Konuyla ilgili çok şey söylenebilir, ama kamyonla yük taşımacılığı taşeron sisteminin tüm özelliklerinin görülebildiği bir sektör. Trafik kazası deyip geçtiğimiz çoğu olay ise aslında trafik kazası falan değil, doğrudan taşeron sisteminin doğurduğu iş cinayeti!

Kaynaklar

Golob, T. E., & Hensher, D. A. (1996). Driving behaviour of long distance truck drivers: the effects of schedule compliance on drug use and speeding citations.International Journal of Transport Economics/Rivista internazionale di economia dei trasporti, 267-301.

Rodriguez, D. A., Targa, F., & Belzer, M. H. (2006).
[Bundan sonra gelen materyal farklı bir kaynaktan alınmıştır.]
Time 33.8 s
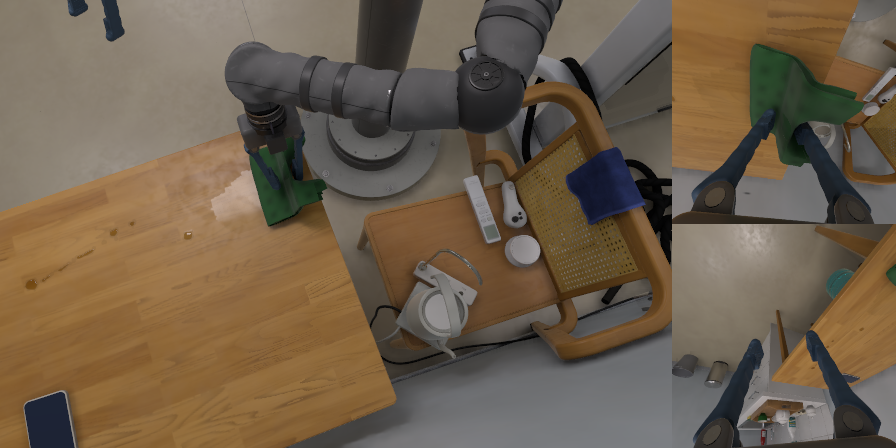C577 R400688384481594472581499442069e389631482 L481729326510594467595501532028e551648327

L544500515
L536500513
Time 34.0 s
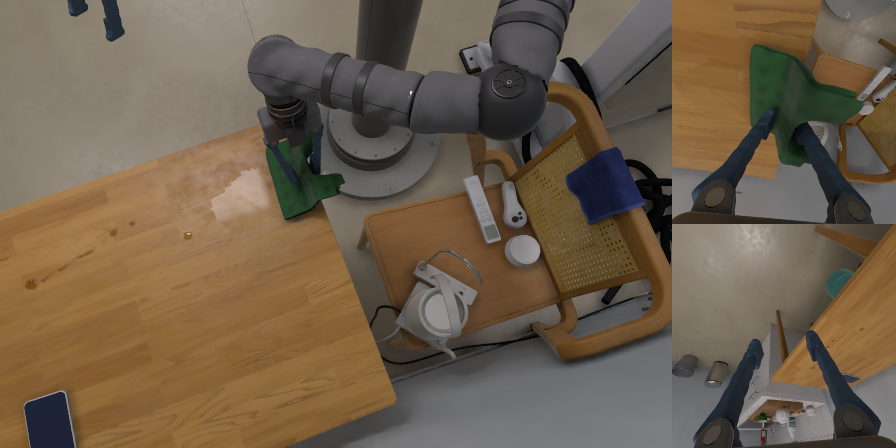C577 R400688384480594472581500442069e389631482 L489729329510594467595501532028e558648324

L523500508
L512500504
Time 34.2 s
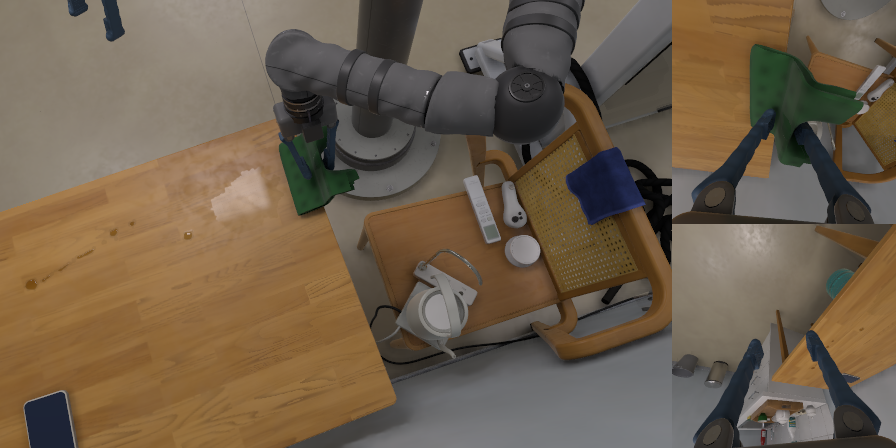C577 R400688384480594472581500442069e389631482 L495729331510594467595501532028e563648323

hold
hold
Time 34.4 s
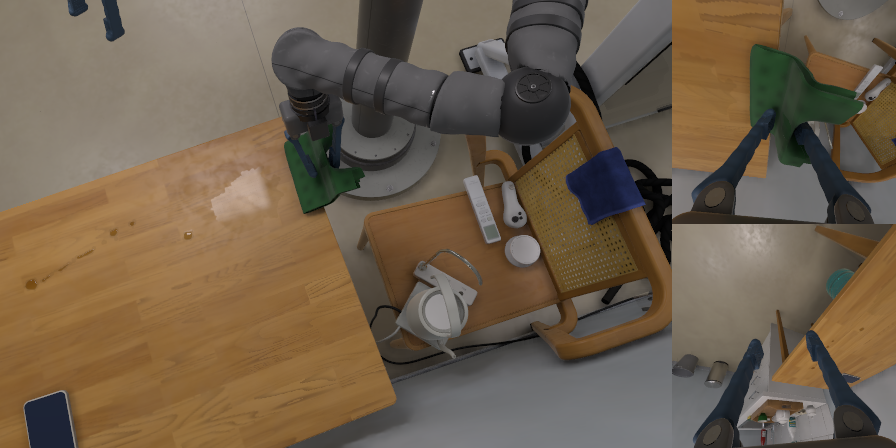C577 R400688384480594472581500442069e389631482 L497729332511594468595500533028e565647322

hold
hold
Pay incentives and truck driver safety: a case study. Industrial & Labor Relations Review59(2); 205-225.

Quinlan M., Mayhew C., Johnstone R. (2006). Trucking Tragedies: The Hidden Disaster of Mass Death in the Long-Haul Road Transport Industry, Tucker, E. (2006). Working disasters: the politics of recognition and response. Baywood Publishing Company, Inc..kitabı içinde

Hamelin, P. (2000). The working time of professional drivers as a factor of flexibility and competitiveness in road haulage and passenger transport. InTutbsaltsa conference'working without limits (pp. 25-2).